El presidente Gustavo Petro aclaró que su propuesta de Asamblea Nacional Constituyente no busca alterar la Constitución de 1991, sino añadir dos capítulos específicos: uno para concretar reformas sociales y derechos fundamentales bloqueados en el Congreso, y otro para endurecer medidas contra la corrupción.

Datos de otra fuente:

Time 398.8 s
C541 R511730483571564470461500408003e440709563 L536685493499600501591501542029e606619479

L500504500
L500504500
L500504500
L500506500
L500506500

La iniciativa requiere recolectar cerca de 5 millones de firmas —de las cuales 2,5 millones deben ser válidas— para presentarla al Congreso antes del fin de su mandato, el 7 de agosto de 2026.
Para financiar la campaña, Petro publicó en su cuenta de X los datos de una cuenta de ahorros abierta para recibir donaciones voluntarias de hasta 10 millones de pesos por persona, registrando la cédula del aportante. Esta cuenta pertenece a Armando Custodio Wouriyú Valbuena, líder indígena wayúu y ex presidente de la ONIC, quien actúa como vocero principal del Comité Promotor de la Constituyente Popular.
El Comité Promotor, avalado por la Registraduría Nacional e integrado por nueve ciudadanos de sectores como indígenas, raizales, rom y campesinos, lidera la recolección de firmas por vía de iniciativa popular. Wouriyú Valbuena detalló que el presupuesto estimado es de 2.060 millones de pesos para logística y movilización, aunque hasta finales de abril no había ingresado ningún aporte a la cuenta.
El proceso, inicialmente rural, ahora se extiende a ciudades como Bogotá y Medellín, con la Registraduría verificando firmas y el Consejo Nacional Electoral supervisando los fondos.
La propuesta genera polémica en plena precampaña electoral, con críticas por la transparencia del uso de una cuenta personal y posibles riesgos de opacidad en los aportes, mientras Petro insiste en su objetivo de superar obstáculos legislativos.